Aakash IPO coming next year: Byju's
Bought for $1 billion in 2021, Aakash will hit the IPO street next year. What remains unclear is the much-delayed financial results of Byju's, which has been recently in the news for a valuation markdown from $22 billion to $8.4 billion
Byju’s has announced the initial public offering (IPO) plans of educational institute Aakash Education Services, its costliest acquisition, which also happens to be the biggest revenue spinner for the embattled edtech major that was recently in the news for a valuation markdown by BlackRock, one of its backers. Aakash, underlines the media release announcing the IPO plans, has clocked a three-fold increase in revenue over the last two years. “It’s on track to reach Rs4,000 crore with an EBITDA of Rs900 crore in FY24,” the release claimed.
The CEO, who happens to be one of the six founding members of Byju’s, told us what compelled the biggest edtech player to change the script. “The macro and micro environment has changed over the last year, and IPO of Byju’s won’t happen in the present situation,” he added. Aakash, he underlined, is profitable, and is a business which people and retail investors in the country understand and can relate to easily. “They appreciate this business. Aakash has legacy, trust and credibility of over 30 years,” said Mohit.
Analysts, industry watchers and funders tell us why Aakash makes more sense. First, the resurgence of offline education after the pandemic has taken the sheen off online teaching, which was the only mode of instruction during the peak of the Covid wave.
Also read: Aakash IPO: Is it a well-timed, smart move for Byju's?
“Everybody thought that online would kill offline,” says Anil Joshi, founder of Unicorn India Ventures, a venture fund backing early-stage startups. Consequently, brick and mortar coaching and teaching was written off. Interestingly, offline rebounded once schools and colleges opened up across the country, and a wave of edtech players started to struggle to find their feet in the old normal of offline world. Though the K12 wave started to ebb at an alarming pace, test prep segment—medical and engineering in particular—continued to boom in the online and offline world.

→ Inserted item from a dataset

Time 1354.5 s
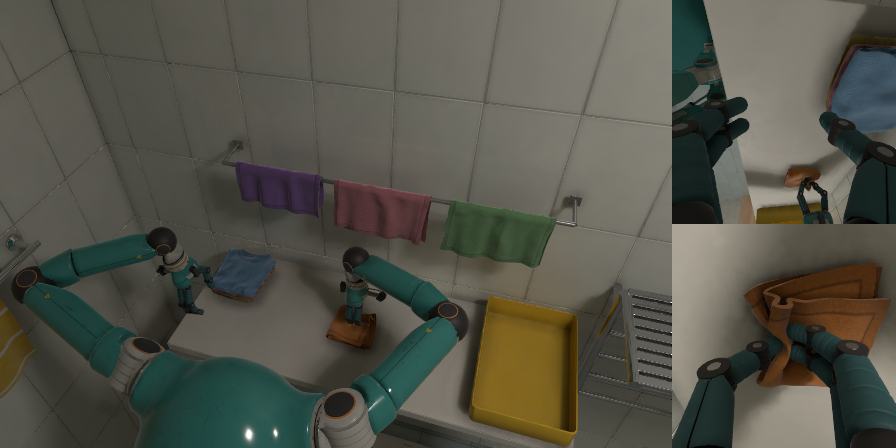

In April, US-based asset manager BlackRock, which owns under one percent stake in Byju’s, slashed the valuation by nearly 50 percent to $11.5 billion, and at the end of May, slashed it further to an estimated valuation of $8.4 billion. Last year, Prosus, the Netherlands-based technology investor, valued its 9.67 percent stake in Byju’s at $578 million at the end of the September-quarter.